Equations $\text{(a)}$ and $\text{(c)}$;

$$ \begin{align} &{-}\text{(a)} \times 5 + \text{(c)} \times 2 : \\ \ce{&16H+ +5X^3- + 2MnO4- -> 2Mn^2+ + 5X- + 8H2O} \qquad E^\circ_1\qquad\text{(1)} \\ \\ &E^\circ_1 = 1.5\ \mathrm{V} + (-0.9\ \mathrm{V}) = 0.6\ \mathrm{V} \\ &\Delta G^\circ_1 = -nE^\circ_1F = -10 \times 0.6 \times F = -6F \end{align} $$

Equations $\text{(b)}$ and $\text{(c)}$;

$$ \begin{align} &{-}\text{(b)} \times 5 + \text{(c)}: \\ \ce{&5M^3+ + H2O + MnO4- -> Mn^2+ + 5MO^2+ + 2H+} \qquad E^\circ_2 \qquad(2)\\ \\ &E^\circ_2 = 1.5\ \mathrm{V} + (-0.5\ \mathrm{V}) = 1.0\ \mathrm{V} \\ &\Delta G^\circ_2 = -nE^\circ_2F = -5 \times 1.0 \times F = -5F \end{align}$$

My questions:

  1. Are there any errors in above calculations?
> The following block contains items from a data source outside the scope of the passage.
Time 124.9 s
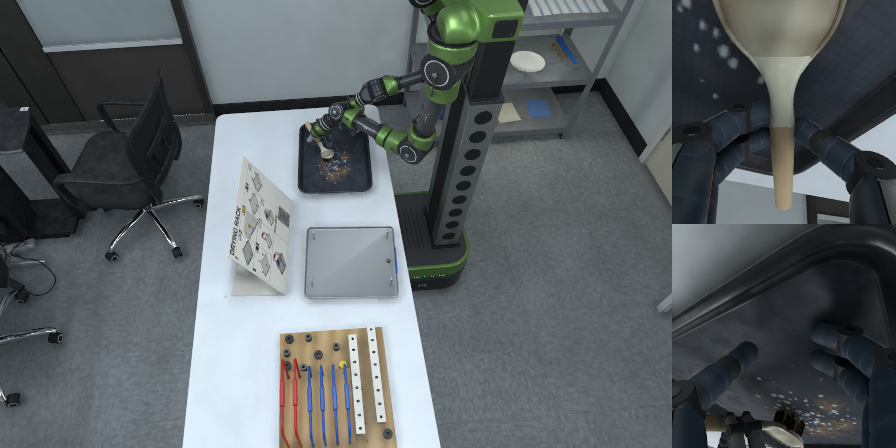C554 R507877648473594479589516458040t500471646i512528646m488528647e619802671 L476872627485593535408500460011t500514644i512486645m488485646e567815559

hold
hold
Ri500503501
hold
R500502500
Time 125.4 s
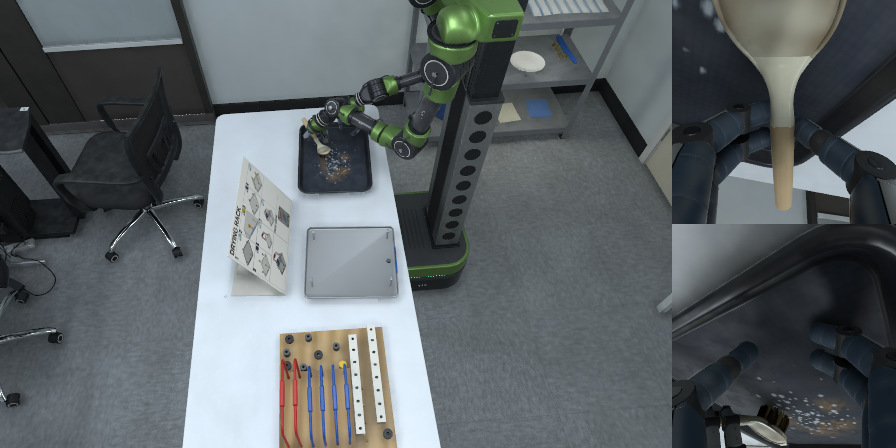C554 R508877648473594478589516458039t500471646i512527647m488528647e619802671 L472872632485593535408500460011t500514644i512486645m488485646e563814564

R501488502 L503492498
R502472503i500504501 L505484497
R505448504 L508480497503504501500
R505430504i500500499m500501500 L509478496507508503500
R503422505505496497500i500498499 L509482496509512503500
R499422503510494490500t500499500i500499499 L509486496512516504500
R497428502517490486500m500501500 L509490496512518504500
If so, please suggest corrections.
  2. According to $E^\circ$ values, reaction $(2)$ is more feasible than reaction $(1)$. Am I correct?
  3. According to $\Delta G^\circ$ values, reaction $(1)$ is more feasible than reaction $(2)$. Am I correct?
  4. Is it useless to use $E$ values to predict the feasibilities of redox reactions? Should we always resort to $\Delta G$?
  5. Is it possible for predictions based on $E$ values and $\Delta G$ values to contradict?
  6. If not how can these results be explained?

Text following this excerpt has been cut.